Comparison of Four Different Humanized Hematopoietic Niche Xenotransplantation Methods to Engraft Myelodysplastic Syndromes (MDS)

Introduction: Next generation sequencing techniques have identified a large number of MDS associated acquired molecular lesions. However, translation of these possible molecular targets into new therapeutic strategies has been lagging behind. This is also due to a lack of functional experimental models of MDS, in which new hypotheses can be evaluated pre-clinically. Xenograft models in NSG mice have emerged as versatile preclinical platforms for investigation of functional pathomechanisms in MDS ([1] Medyouf et al., 2014, [2] Rouault-Pierre et al., 2017). The limiting factor of these models is the low engraftment of patient-derived CD34⁺ hematopoietic stem cells (HSCs). Efficient humanized 3D scaffolds in immune-compromised mouse models have been established, enabling to increase engraftment rates of normal and malignant hematopoiesis ([3] Reinisch et al., 2016, [4] Abarrategi et al., 2017). Therefore, we evaluated engraftment ability of IPSS low-risk, int-1 and high-risk-patient samples, in four different 3D scaffolds.
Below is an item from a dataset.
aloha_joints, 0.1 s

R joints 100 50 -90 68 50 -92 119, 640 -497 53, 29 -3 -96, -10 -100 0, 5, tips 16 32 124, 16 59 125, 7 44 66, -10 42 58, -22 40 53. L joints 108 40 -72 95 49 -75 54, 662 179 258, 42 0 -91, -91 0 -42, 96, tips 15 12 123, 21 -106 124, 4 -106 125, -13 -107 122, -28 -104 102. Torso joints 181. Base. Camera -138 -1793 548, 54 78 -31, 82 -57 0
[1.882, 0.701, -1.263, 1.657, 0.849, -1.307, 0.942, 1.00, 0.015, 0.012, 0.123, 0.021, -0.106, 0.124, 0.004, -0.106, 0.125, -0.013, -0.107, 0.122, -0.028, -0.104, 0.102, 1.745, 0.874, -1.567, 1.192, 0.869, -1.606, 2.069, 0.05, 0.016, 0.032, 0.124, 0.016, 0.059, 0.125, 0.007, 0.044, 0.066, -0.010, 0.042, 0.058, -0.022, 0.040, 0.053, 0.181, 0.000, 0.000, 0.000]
Methods: Currently we transplanted samples from 10 MDS patients in parallel into NSG mice testing the following conditions: A) Intrafemoral co-injection of CD34⁺ HSCs and MSCs according to [1]. Subcutaneous implantation of 3D scaffolds. Gelfoam (B) and Bio-OSS (C) [4], Matrigel ossicles (D) [3] and primary human bone isolated after hip replacement, inserted with Gelfoam, preseeded in vitro with MSCs and mononuclear cells (MNCs) and injected in vivo with CD34⁺ HSCs 8 weeks after implantation (human bone ossicles) (E). Ossicles, bone marrow (BM), peripheral blood and spleens were analyzed 12 weeks after implantation of hematopoietic cells.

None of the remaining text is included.